土地などの固定資産を交換した場合の所得税の特例

個人が資産の交換を行った場合、交換により譲渡する資産の含み益については、譲渡所得の金額として所得税などの譲渡税が課税されます。ただし、土地や建物などの固定資産を同じ種類の固定資産と交換した場合には、譲渡がなかったものとする税制上の特例が設けられています。これを「固定資産の交換の特例」といいます。

固定資産の交換の特例の適用を受けるためには、次の要件を満たす必要があります。

交換により譲渡する資産および取得する資産は、いずれも固定資産であること。

このため、不動産業者が棚卸資産として販売のために所有している土地や建物については、固定資産の交換の特例の対象になりません。

交換により譲渡する資産および取得する資産は、いずれも土地と土地、建物と建物のように互いに同じ種類の資産であること。

この場合において、借地権は土地の種類に含まれるので、地主が建物の敷地として貸している土地の一部とその土地の借地人が有する借地権の一部との交換も、土地と土地との交換に該当します。

交換により譲渡する資産は、1年以上所有していたものであること。

交換により取得する資産は、交換の相手が1年以上所有していたものであり、かつ交換のために取得したものでないこと。

交換により取得する資産を、譲渡する資産の交換直前の用途と同じ用途に使用すること。

交換する固定資産が土地や建物の場合、用途は次のように区分されます。

①土地については、宅地、田畑、鉱泉地、池沼、山林、牧場または原野等に区分されます。

②建物については、居住用、店舗または事務所用、工場用、倉庫用、その他用に区分されます。

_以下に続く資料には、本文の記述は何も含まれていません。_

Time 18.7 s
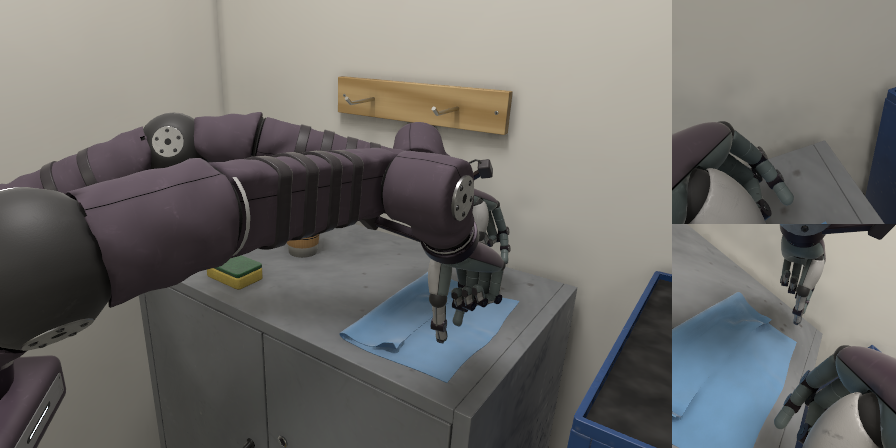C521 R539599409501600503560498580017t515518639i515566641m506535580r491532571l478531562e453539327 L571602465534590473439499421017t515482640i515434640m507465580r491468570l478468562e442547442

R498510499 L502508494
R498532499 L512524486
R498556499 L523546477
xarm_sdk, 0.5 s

交換により譲渡する資産の時価と取得する資産の時価との差額(交換差金)が、これらの時価のうちいずれか高い方の価額の20%以内であること。

この場合において、交換の相手方から交換差金を受け取ったときは、その交換差金に対しては所得税が課税されます。

確定申告をすること

固定資産の交換の特例の適用を受けるためには、所得税の確定申告書に所定の事項を記載し、譲渡所得の内訳書を添付することが必要です。

なお、不動産を交換した場合には、交換により取得した不動産につき不動産取得税が課税されるほか、交換した不動産について所有権移転登記をした場合には、登録免許税が課税されます。

本コンテンツの内容について

このコンテンツは平成28年4月1日現在の法令に基づいて作成されています。